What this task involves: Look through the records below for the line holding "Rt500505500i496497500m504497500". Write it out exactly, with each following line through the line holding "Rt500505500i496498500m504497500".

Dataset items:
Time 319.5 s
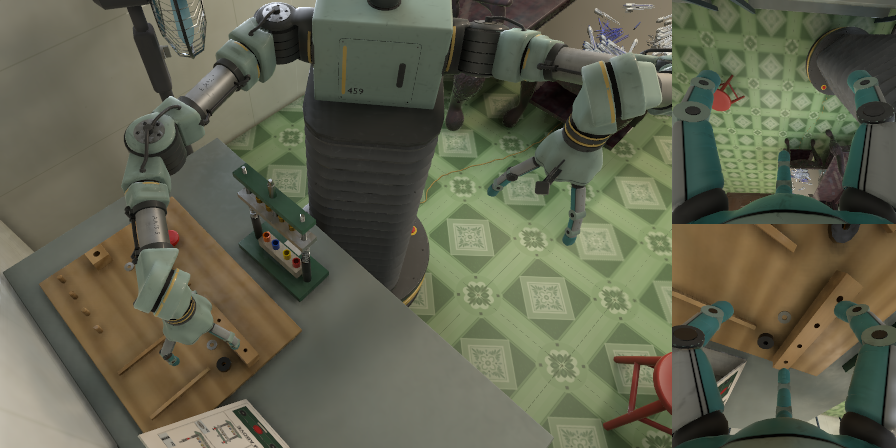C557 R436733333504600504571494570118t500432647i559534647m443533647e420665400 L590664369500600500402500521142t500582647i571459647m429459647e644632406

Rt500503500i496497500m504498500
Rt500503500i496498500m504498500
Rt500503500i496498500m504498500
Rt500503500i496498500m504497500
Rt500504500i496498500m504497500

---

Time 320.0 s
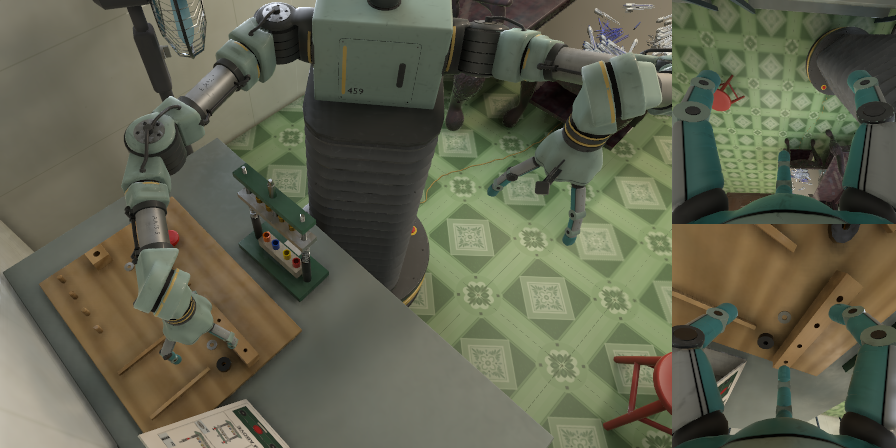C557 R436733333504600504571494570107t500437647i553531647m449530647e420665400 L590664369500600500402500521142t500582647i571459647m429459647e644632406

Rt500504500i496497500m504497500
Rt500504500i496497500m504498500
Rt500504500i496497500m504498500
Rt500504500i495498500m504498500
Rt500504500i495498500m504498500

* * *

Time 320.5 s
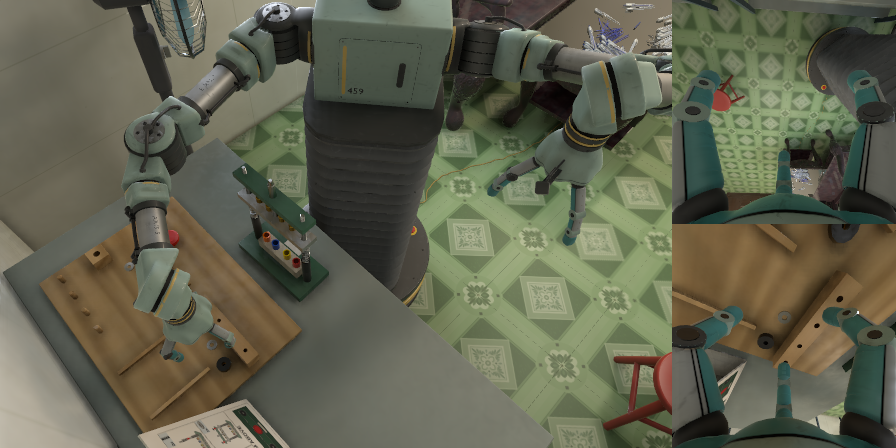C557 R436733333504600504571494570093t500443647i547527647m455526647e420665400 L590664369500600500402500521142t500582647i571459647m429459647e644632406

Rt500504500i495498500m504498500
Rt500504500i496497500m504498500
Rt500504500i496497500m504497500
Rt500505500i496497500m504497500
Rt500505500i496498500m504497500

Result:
Rt500505500i496497500m504497500
Rt500505500i496498500m504497500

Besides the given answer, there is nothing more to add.